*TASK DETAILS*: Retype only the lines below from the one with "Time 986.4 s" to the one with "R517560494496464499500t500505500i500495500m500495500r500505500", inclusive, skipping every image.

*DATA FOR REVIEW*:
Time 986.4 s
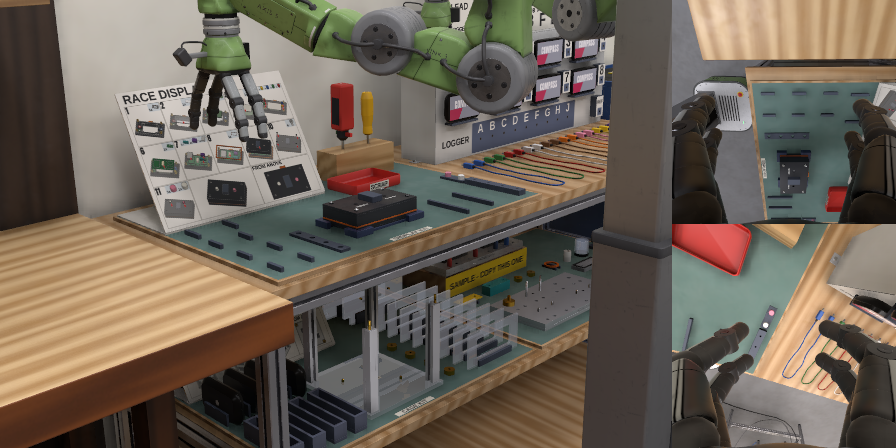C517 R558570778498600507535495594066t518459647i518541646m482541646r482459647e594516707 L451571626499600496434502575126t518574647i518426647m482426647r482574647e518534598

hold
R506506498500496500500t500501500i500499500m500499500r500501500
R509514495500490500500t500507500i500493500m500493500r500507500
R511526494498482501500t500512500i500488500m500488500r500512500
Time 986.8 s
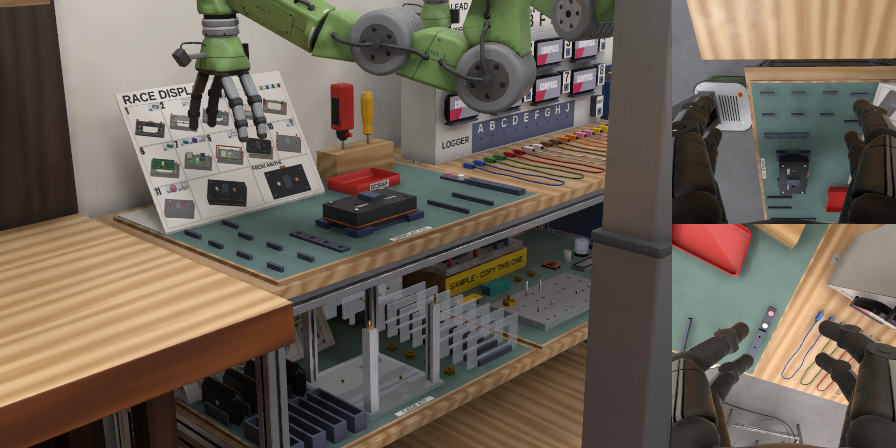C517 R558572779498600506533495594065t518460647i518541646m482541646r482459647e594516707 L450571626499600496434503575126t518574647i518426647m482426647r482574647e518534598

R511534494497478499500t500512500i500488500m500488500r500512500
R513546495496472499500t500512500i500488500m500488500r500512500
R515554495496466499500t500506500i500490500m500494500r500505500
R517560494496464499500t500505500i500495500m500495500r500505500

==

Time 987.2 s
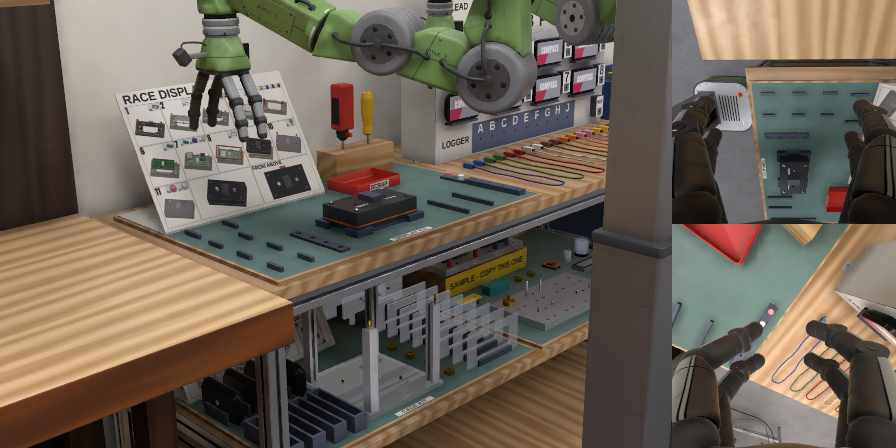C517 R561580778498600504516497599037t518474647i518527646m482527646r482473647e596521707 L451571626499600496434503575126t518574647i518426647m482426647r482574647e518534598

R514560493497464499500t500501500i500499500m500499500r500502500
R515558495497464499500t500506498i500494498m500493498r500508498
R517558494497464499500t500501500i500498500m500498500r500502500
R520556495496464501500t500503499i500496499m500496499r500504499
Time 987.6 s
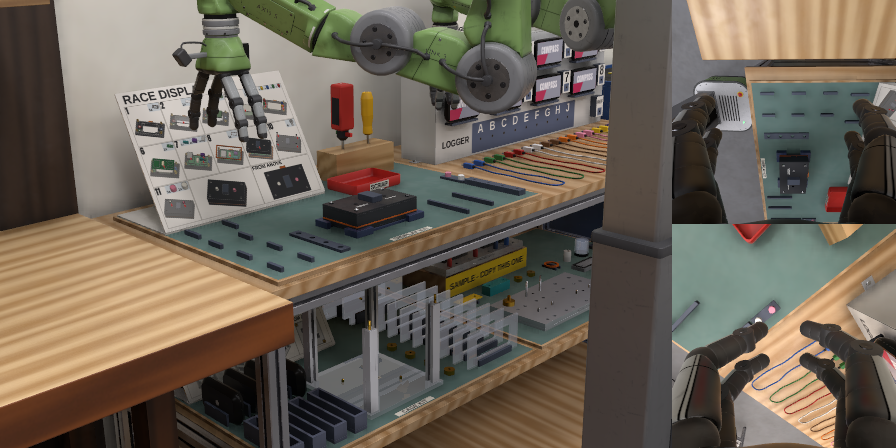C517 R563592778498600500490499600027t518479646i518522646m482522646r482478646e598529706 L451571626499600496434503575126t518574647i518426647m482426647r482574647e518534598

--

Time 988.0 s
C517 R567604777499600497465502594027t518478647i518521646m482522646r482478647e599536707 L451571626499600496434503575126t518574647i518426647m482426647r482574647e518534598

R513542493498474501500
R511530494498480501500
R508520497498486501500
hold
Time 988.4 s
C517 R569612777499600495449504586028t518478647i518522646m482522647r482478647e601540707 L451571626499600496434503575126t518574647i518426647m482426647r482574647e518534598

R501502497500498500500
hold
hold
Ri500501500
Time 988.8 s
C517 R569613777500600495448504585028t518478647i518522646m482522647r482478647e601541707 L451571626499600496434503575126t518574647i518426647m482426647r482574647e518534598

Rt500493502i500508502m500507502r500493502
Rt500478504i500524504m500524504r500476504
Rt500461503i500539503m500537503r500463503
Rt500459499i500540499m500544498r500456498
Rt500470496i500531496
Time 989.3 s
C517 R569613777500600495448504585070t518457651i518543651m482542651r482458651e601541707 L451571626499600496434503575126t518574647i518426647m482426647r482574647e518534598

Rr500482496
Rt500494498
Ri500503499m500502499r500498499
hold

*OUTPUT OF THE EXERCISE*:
Time 986.4 s
C517 R558570778498600507535495594066t518459647i518541646m482541646r482459647e594516707 L451571626499600496434502575126t518574647i518426647m482426647r482574647e518534598

hold
R506506498500496500500t500501500i500499500m500499500r500501500
R509514495500490500500t500507500i500493500m500493500r500507500
R511526494498482501500t500512500i500488500m500488500r500512500
Time 986.8 s
C517 R558572779498600506533495594065t518460647i518541646m482541646r482459647e594516707 L450571626499600496434503575126t518574647i518426647m482426647r482574647e518534598

R511534494497478499500t500512500i500488500m500488500r500512500
R513546495496472499500t500512500i500488500m500488500r500512500
R515554495496466499500t500506500i500490500m500494500r500505500
R517560494496464499500t500505500i500495500m500495500r500505500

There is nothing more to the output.